This is Part 3 of my series on building a restic-based system backup series. The rest of the articles can be found here.
We've got enough things setup that we can start backing up a client system. We'll do this in two sections: setting up the server side, and setting up the client side.
Setting up the backup server side
Using 'new-restic-server' to set up the server
You can find new-restic-server in the git repo.
/backups/bin/new-restic-server -H aclient.example.com -p 9002
will set up all of the per-client setup on the backup-server: making a minio
config and path for storage, setting up a runsv directory to run the
minio server, and creating access key and secret for the minio server.
You will have to make sure the port you picked (in this example, 9002) is
distinct between all clients backing up to this service.
Activing the minio server
Activating the minio server is a distinct step, but an easy one with our runsvdir setup:
ln -s /backups/systems/aserver.example.com/conf/runsvs/minio /backups/systems/conf/runit/aserver.example.com-minio
A few seconds later, runsvdir will detect the new symlink and start the minio process.

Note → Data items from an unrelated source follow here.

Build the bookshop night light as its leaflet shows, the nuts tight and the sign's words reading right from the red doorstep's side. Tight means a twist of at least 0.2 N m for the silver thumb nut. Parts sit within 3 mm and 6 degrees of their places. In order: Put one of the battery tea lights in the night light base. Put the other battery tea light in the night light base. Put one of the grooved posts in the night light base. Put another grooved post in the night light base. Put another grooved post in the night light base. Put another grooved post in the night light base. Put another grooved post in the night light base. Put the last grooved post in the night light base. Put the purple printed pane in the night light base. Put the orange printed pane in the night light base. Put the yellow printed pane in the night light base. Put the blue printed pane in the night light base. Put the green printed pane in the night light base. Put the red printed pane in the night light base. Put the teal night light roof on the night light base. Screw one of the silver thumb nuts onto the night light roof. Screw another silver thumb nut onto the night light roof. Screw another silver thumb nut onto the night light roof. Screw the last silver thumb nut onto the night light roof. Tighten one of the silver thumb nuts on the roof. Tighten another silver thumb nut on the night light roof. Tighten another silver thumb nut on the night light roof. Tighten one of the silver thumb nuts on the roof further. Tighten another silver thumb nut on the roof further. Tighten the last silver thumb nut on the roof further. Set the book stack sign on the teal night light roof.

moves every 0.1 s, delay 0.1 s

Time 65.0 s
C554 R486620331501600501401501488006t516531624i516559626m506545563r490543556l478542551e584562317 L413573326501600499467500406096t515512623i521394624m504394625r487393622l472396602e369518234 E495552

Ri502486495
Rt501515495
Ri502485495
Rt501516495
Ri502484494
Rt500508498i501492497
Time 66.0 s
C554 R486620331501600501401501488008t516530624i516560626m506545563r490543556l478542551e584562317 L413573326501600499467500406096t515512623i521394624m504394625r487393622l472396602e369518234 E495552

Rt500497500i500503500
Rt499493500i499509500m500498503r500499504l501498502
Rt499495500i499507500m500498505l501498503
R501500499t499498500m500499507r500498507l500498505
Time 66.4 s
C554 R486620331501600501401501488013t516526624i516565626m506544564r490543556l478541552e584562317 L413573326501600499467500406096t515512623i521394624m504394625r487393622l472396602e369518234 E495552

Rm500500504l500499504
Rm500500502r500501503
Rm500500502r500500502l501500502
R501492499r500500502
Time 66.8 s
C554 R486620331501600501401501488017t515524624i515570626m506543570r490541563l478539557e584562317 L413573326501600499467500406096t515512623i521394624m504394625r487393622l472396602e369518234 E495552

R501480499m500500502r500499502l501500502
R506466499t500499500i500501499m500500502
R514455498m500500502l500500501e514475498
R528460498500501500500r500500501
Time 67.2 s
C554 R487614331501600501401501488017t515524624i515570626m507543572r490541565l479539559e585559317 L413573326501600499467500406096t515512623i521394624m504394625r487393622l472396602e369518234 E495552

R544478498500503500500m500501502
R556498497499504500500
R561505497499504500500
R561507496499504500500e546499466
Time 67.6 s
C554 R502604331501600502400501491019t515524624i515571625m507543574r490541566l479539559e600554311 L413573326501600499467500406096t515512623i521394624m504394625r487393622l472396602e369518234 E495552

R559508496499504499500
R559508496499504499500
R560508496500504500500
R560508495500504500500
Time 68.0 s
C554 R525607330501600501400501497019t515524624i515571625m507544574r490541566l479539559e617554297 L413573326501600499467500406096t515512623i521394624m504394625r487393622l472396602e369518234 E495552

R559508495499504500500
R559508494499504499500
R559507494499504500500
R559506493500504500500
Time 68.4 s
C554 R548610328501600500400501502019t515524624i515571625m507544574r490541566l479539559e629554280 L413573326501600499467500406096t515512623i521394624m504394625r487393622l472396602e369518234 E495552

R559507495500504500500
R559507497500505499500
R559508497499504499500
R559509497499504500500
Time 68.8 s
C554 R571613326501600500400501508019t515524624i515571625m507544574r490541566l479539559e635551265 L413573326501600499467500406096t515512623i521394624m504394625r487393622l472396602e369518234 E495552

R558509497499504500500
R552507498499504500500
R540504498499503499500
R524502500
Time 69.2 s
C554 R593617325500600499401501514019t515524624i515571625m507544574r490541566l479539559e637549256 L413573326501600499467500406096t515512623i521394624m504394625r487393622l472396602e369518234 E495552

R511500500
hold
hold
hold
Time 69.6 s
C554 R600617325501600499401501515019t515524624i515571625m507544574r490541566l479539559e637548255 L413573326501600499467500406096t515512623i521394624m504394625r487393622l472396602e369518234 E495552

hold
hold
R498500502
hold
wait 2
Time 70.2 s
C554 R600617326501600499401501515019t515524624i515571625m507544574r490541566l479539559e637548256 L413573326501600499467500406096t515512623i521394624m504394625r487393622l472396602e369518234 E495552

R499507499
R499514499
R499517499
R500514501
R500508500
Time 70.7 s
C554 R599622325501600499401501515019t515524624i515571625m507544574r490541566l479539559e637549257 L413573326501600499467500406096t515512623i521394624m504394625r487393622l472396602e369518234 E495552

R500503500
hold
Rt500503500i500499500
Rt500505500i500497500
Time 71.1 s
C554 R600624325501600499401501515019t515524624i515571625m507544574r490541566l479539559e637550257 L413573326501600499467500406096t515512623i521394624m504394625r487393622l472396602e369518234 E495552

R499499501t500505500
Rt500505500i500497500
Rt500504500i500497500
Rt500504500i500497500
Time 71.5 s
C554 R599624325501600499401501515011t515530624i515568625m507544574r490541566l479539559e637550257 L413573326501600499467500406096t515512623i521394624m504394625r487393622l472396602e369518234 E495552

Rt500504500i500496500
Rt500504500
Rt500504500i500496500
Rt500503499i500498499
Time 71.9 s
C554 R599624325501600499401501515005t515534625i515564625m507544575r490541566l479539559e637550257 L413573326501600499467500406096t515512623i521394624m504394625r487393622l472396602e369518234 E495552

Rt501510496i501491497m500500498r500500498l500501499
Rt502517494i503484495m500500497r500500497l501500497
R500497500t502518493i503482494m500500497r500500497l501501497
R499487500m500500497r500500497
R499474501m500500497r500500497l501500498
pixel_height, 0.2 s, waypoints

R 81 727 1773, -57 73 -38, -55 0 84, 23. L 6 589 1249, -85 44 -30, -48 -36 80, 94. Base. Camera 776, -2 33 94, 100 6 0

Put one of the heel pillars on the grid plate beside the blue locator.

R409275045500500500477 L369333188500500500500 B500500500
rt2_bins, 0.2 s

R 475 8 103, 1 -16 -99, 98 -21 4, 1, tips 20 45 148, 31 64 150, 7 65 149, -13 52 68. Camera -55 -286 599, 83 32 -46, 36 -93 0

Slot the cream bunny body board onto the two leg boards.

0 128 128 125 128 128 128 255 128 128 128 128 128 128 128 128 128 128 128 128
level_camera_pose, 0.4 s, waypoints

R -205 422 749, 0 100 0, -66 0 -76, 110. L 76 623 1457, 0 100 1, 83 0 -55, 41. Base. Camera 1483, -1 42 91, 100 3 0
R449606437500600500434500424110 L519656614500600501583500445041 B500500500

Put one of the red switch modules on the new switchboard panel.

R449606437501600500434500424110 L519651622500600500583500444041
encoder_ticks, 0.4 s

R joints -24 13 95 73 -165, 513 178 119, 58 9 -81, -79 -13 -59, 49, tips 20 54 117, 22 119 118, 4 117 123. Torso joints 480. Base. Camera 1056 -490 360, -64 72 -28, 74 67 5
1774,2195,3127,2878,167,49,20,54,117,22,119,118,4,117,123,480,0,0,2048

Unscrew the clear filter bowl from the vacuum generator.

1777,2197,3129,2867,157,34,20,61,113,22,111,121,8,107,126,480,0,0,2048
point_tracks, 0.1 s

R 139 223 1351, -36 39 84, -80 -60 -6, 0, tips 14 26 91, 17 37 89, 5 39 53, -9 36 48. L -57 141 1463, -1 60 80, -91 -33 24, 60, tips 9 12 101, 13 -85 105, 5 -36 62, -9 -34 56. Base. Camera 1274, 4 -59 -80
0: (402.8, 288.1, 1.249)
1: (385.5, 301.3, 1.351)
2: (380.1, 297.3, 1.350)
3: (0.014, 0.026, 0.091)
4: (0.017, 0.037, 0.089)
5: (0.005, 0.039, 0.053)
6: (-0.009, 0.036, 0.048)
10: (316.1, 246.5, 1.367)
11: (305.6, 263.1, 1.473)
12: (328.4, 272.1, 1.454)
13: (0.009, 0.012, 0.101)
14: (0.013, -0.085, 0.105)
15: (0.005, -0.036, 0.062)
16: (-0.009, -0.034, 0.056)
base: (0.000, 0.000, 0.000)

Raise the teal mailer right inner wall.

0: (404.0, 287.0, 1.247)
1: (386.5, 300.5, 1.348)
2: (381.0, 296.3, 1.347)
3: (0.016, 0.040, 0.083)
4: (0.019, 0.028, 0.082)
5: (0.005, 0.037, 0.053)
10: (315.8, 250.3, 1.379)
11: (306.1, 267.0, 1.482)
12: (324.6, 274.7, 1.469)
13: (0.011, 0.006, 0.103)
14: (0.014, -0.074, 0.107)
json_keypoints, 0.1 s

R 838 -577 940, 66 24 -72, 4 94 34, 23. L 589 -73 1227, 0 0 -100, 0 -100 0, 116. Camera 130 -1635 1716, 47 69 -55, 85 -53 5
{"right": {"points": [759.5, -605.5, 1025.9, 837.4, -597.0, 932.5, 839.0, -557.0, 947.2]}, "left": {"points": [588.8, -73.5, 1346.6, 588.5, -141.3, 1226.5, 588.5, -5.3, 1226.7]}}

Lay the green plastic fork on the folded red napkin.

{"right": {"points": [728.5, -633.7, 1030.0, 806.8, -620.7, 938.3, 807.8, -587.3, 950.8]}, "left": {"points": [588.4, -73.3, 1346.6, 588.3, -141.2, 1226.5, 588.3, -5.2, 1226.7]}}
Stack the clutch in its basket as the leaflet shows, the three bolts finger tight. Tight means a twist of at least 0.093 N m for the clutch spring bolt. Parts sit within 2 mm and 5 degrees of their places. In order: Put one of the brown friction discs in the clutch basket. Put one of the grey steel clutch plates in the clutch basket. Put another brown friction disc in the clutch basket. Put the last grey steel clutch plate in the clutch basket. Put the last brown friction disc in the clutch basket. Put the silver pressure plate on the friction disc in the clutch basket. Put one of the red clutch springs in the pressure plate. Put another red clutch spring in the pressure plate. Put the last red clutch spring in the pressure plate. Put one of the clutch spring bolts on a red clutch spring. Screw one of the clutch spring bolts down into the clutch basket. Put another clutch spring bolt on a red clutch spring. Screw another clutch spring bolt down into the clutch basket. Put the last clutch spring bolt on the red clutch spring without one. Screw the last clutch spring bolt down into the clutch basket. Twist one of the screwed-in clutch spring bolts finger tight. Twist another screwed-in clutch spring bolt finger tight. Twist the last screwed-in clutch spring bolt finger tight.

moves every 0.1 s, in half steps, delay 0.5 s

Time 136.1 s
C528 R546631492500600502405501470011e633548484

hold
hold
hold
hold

Setting up the client side
Installing the binaries
I install these all in /usr/local/bin, you'll need to get a recent copy
of restic, as well as the daily-restic-backups,
restic-unroll and restic-wrapper scripts from the client
directory of the git repo (handily linked at the end of this article).
Configuration
First, make an /etc/restic configuration directory: sudo install -o root -g root -m 700 -d /etc/restic
Create the environ file
/etc/restic/environ contains a series of environment variables that the restic
client will use to identify the repo to backup to, as well as the access keys for it. It looks like
the following:
export AWS_ACCESS_KEY_ID=key goes here
export AWS_SECRET_ACCESS_KEY=secret key goes here
export RESTIC_REPOSITORY=s3:https://backup-server.example.com:9002/backups
export RESTIC_PASSWORD_FILE=/etc/restic/repo-password
Most of these are self-explanitory. The RESTIC_REPOSITORY is marked as s3
because that's what minio looks like to it. It ends in /backups because
you have to put things in a "bucket" RESTIC_PASSWORD_FILE causes restic
to read from that file, instead of prompting for a password.
Create include and exclude files
Now the hardest part, deciding what to backup and exclude. Everything will be backed up from
/, use full paths in the include an exclude files, which go in /etc/restic/include-files
and /etc/restic/exclude-files respectively.
Configure repo password
sudo /bin/sh -c 'pwgen 32 1 > /etc/restic/repo-password'
Here, we're using the pwgen command to generate a single, 32 character long
password. YOU MUST NOT LOSE THIS. This is the encryption key used to encrypt
everything in the repo, and without it, you won't be able to recover anything. I store mine
in a GnuPG encrypted git repo that I backup outside of my restic setup.
Initialize the repo
sudo /usr/local/bin/restic-wrapper init
will initialize the repo. It will spit out something like:
created restic backend bcae9b3f97 at s3:https://backup-server.example.com:9002/backups Please note that knowledge of your password is required to access the repository. Losing your password means that your data is irrecoverably lost.
Set up a cron job to do daily backups
backups-cron.d
contains a useful cron.d snippet to perform daily backups, modify to your taste.
Conclusion
We now have a client system which backs up daily to a backup server storing
data in minio. Future articles will talk about automated replication
to additional repositories for redundancy.
As a reminder, you can find the canonical repository of all my utility scripts in this series here. You can also find them at github.